Posted by simafengyun on Sep 23, 2017; 4:26pm
URL: http://apache-carbondata-dev-mailing-list-archive.168.s1.nabble.com/DISCUSSION-optimization-of-OrderBy-sorted-columns-Limit-Query-tp23057.html

Hi Carbon Dev,

We faced slow sqls when apply carbondata in business system.

In our custom info management system, only 2 million data in carbondata.

we need to fetch data  sorting by the costum’s  phone number field and paginate data on the web page.

For example, when loading our system index  web page, it will execute the below similar sql

Select phone_number, other_field1, other_field2 , other_field3 , other_field4 from custominfo order by phone_number limit 10;

In our prod env, it takes about 4 seconds to execute this sql,  it is slow for only 2 million data system.


In another car info management system, it has  0.1 billion data in carbondata.
need to fetch data by sorting the car id field and business date,  and paginate data on the web page.

Similar sql as below

Select car_id,  business_date, other_field1, other_field2, other_field3, other_field4 from carinfo order by car_info, business_date limit 10;

I done test in my local , it takes  about 30 seconds to execute the sql.

In short, the more data, the worse performance even we just need the top 10 since it used full scan for orderby operation


Actually a few months ago, I have come up with the optimization plan for orderby+limit,
Please refer to

http://apache-carbondata-dev-mailing-list-archive.1130556.n5.nabble.com/Optimize-Order-By-Limit-Query-td9764.html#a9860 <http://apache-carbondata-dev-mailing-list-archive.1130556.n5.nabble.com/Optimize-Order-By-Limit-Query-td9764.html#a9860>
mainly, pushdown order by +limit to carbon scan, leverage  the sort column’s order stored feature to get topN sorted data in each block  

and reduce io scan. From test result, it can improve about 80% performance.

In previous  discussion, we have the  below conclusion.

The  optimization solution has  below limitations

1.       It cannot work for dictionary columns. As there is no guarantee that
dictionary allocation is in sorted order.

2.       It only can work when order by one dimension + limit or order by prefix columns of MDK

3.      It can’t optimize when orderby measures +limit

 
This time I think we can optimize the below cases, please give your suggestion

1.      Order by prefix columns of  sort columns if no dictionary encode + limit

2.      Order by a dimension with no dictionary encode + limit

for example  date, string type column

3.      Order by a dimension with dictionary encode if creating table with a pre-defined dictionaries + limit

4.      Order by a number field which is added to sort colums + limit

for example  int, bitint type column

 
5.      Order by dimension with dictionary encode + limit
       In this case, there is no guarantee that
dictionary allocation is in sorted order.
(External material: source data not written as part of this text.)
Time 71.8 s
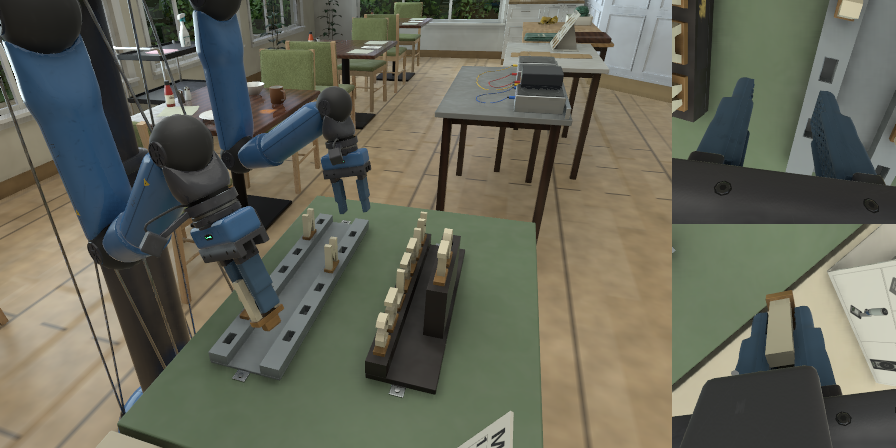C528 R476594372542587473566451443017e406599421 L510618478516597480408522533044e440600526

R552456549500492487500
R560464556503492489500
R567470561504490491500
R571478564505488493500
So maybe we can calculate the dictionary’s order according to the original value’s order in memory

And get top N according to the original value’s order

For example in table t3 having a country field with dictionary encode,

Country           dictionary

Australia           6

Canada             2

China                3

Uk                    4

Usa                   5

In Blocklet 1 dict value from 2 to 3  and have 32000 data

In Blocklet 2 dict value from 3 to 5  and have 32000 data

In Blocklet 3 dict value from 6 to 6  and have 32000 data

for the below Sql, apparently we only need to process blocklet3, it can reduce process time for blocklet1 and blocklet2

Select  country , name from t3 order by country limit 100;

 
 
Thanks

 Jarck